Acériculture 9 mai 2025

Une cabane à sucre où le temps est suspendu

SAINT-BLAISE-SUR-RICHELIEU – À la cabane à sucre Le Blairfindie, ne cherchez pas à payer par carte, à réserver par Internet ou à vous connecter au wifi. Les propriétaires de 73 et 76 ans, Christine Rhéaume et Gaétan Delisle, se font un devoir de recevoir le public dans leur petite salle à manger, comme ils le faisaient à leurs débuts, en 1998, en privilégiant le contact humain d’abord et avant tout.

« C’est drôle à dire, mais on parle à tout le monde », mentionne Mme Rhéaume, une semaine après la clôture de la 27e saison des sucres de cette cabane de Saint-Blaise-sur-Richelieu, en Montérégie. « On parle aux gens et je trouve que ça fait une différence [parce que] ça rend ça plus intime », dit-elle. Et ça commence par les premiers contacts au téléphone. 

En raison de la popularité de l’endroit, la septuagénaire a dû changer sa façon de procéder cette année pour la première fois depuis la création de l’entreprise, mais elle s’est toujours fait un devoir de rappeler les gens, soit pour confirmer une réservation quelques jours avant celle-ci, ou pour répondre à des messages laissés sur la boîte vocale. « Même si on n’avait pas de place, moi je les rappelais, puis ils restaient surpris. Ils ne s’attendaient pas à ça. Puis, je pense que les gens aiment ça, parce que ça ne se fait plus », souligne-t-elle. 

Le contact avec les clients est aussi important durant le service. Gaétan Delisle présente à chacune des 14 tables leur plat signature, le jambon en croûte cuisiné par sa conjointe. Tout est soit préparé par elle ou provient d’entreprises locales. « Mais quand on vient au dessert, je sers le gâteau, juste pour pouvoir voir les gens puis leur dire bonjour », mentionne celle qui est aux fourneaux.

Pour moi, c’est important de garder un lien avec les clients. Mon mari, c’est du PR [des relations publiques]. Lui, il adore ça.

Christine Rhéaume
À chaque repas, Gaétan Delisle passe de table en table présenter le plat signature de son établissement, le jambon en croûte fait maison.
À chaque repas, Gaétan Delisle passe de table en table présenter le plat signature de son établissement, le jambon en croûte fait maison.

D’abord pour des collègues

À l’origine, c’est pour recevoir leurs collègues qu’ils ont commencé à organiser des événements chez eux.
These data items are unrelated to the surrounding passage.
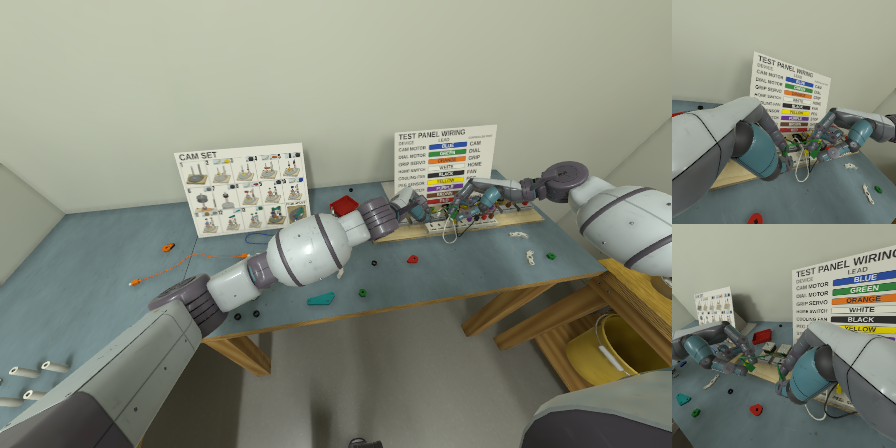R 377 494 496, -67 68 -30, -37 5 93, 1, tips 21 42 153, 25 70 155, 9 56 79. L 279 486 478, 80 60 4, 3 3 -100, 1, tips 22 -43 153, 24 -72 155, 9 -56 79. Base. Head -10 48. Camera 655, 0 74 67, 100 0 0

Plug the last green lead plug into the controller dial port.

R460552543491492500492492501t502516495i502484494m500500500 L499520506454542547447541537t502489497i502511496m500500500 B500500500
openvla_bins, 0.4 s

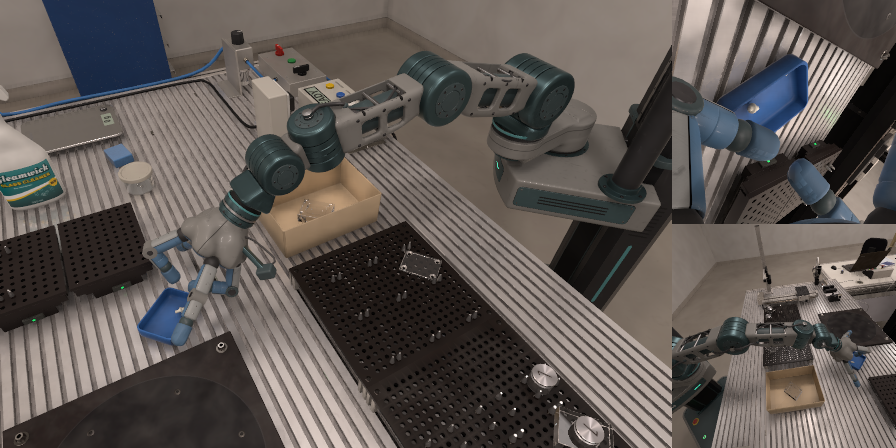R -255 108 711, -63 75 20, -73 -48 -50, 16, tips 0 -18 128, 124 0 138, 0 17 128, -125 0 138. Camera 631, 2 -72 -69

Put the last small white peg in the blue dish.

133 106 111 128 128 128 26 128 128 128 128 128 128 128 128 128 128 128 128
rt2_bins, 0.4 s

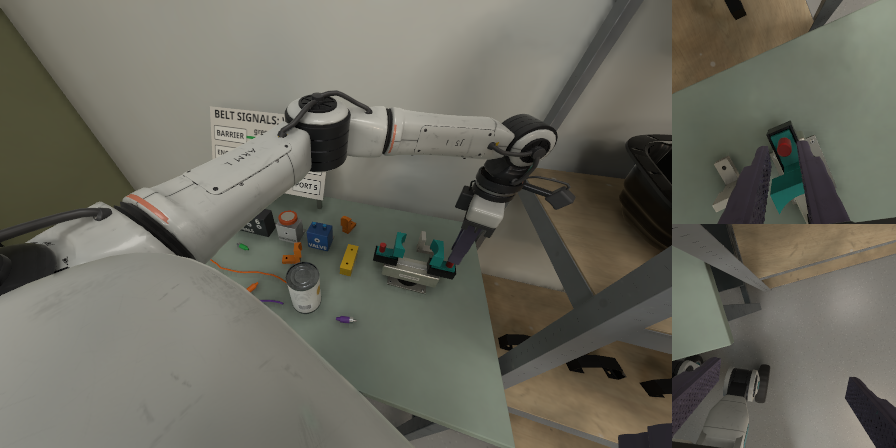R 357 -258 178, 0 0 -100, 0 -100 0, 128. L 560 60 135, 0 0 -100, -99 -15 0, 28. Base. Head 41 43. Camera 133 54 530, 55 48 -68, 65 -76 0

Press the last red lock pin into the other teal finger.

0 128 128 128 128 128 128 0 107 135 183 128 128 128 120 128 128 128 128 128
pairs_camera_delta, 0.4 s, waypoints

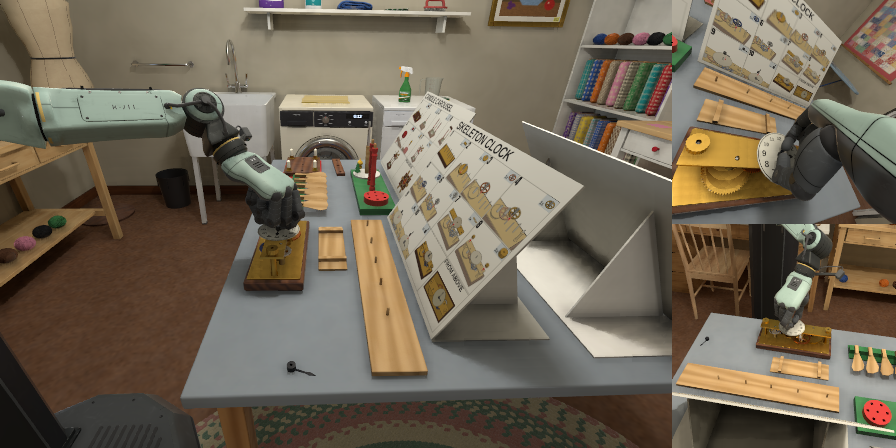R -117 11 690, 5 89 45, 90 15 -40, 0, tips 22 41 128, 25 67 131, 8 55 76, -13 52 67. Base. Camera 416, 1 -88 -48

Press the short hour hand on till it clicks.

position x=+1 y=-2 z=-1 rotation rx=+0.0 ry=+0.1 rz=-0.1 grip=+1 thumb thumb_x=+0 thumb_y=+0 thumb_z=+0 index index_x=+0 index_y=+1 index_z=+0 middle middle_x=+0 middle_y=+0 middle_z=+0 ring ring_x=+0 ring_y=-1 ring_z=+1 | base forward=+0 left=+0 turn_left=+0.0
Gaétan travaillait alors à la Gendarmerie royale du Canada et Christine, à l’Association des membres de la police montée du Québec, mais ils cultivaient une terre de 10 hectares et exploitaient une érablière de plus de 2 000 entailles. 

Pour recevoir, le couple vidait la maison en mettant les meubles dans le garage et installait des tables à la place. Par la suite, le bois de deux granges a été recyclé pour construire la cabane qui accueille les gens aujourd’hui. « C’est comme ça que ç’a commencé, indique Mme Rhéaume. On ne voulait pas que ça soit gros, on voulait garder ça familial. » 

Et il y a fort à parier que la tradition se perpétuera pour cette famille. Bien que le couple n’ait plus l’énergie depuis quelques années de s’occuper de l’érablière (ils s’approvisionnent chez un voisin), leur fille Andréa et son conjoint reprendront la production l’an prochain. Le jeune couple, ainsi que leurs deux adolescents de 14 et 17 ans, viennent déjà de Mascouche, dans Lanaudière, toutes les fins de semaine, pour prêter main-forte en cuisine, à l’accueil ou pour ramasser la vaisselle sur les tables.